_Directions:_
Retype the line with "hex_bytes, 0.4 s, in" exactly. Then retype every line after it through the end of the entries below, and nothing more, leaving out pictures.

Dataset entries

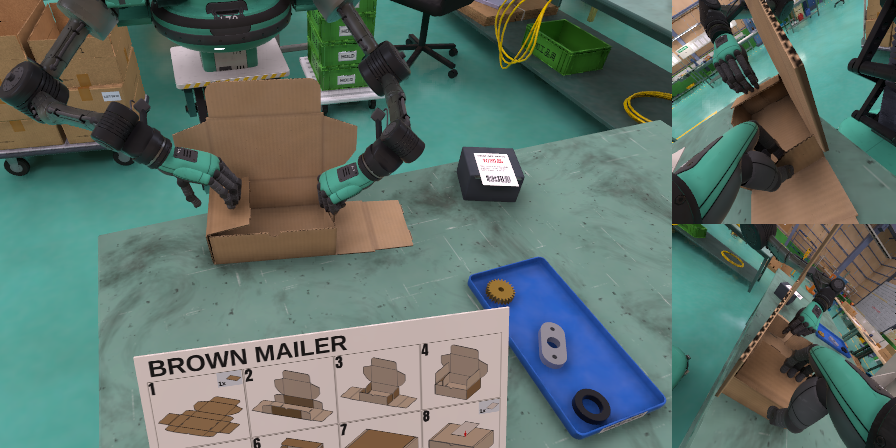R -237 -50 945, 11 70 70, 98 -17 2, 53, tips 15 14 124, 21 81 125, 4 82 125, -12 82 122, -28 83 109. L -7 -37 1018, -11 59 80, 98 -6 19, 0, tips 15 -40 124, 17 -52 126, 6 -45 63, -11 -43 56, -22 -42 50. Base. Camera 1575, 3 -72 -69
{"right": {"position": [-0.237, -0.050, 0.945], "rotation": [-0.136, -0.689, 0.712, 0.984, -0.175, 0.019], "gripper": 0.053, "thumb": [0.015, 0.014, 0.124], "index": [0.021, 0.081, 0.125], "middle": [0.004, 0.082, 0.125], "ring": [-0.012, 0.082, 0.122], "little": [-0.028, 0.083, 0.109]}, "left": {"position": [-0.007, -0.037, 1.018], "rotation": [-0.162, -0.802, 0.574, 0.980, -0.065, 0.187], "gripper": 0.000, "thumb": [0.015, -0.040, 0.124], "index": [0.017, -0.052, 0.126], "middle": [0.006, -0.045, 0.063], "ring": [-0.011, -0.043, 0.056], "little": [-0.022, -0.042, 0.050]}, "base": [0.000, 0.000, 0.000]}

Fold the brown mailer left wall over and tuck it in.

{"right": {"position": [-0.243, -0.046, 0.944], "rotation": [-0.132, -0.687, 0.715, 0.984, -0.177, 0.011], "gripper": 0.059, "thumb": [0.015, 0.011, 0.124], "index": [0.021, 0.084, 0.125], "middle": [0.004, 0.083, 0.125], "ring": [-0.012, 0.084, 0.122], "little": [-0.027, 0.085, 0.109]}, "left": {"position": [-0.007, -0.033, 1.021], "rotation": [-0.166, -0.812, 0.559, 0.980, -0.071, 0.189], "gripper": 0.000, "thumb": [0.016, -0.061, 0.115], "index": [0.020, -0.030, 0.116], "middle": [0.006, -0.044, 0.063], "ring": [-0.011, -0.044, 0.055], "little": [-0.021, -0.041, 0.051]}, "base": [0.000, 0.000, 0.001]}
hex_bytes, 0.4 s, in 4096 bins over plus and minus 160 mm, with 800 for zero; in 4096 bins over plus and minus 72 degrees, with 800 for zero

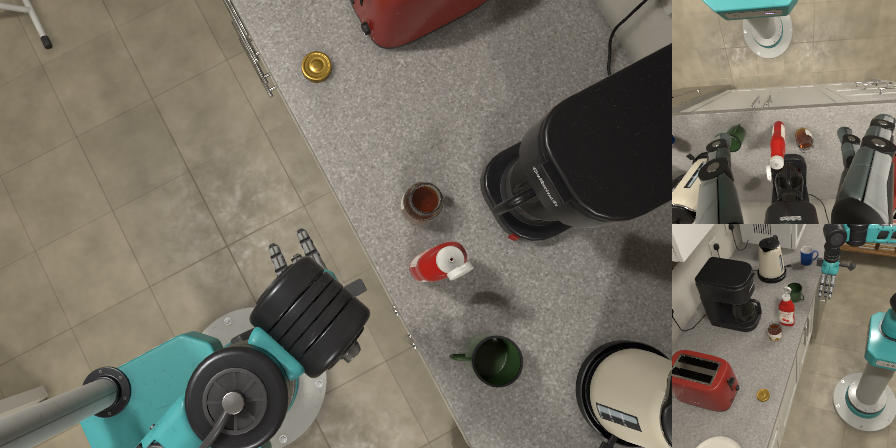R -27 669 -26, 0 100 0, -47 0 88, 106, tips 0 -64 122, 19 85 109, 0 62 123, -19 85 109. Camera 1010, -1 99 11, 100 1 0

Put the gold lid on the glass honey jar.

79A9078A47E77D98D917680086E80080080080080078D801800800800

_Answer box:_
hex_bytes, 0.4 s, in 4096 bins over plus and minus 160 mm, with 800 for zero; in 4096 bins over plus and minus 72 degrees, with 800 for zero

R -27 669 -26, 0 100 0, -47 0 88, 106, tips 0 -64 122, 19 85 109, 0 62 123, -19 85 109. Camera 1010, -1 99 11, 100 1 0

Put the gold lid on the glass honey jar.

79A9078A47E77D98D917680086E80080080080080078D801800800800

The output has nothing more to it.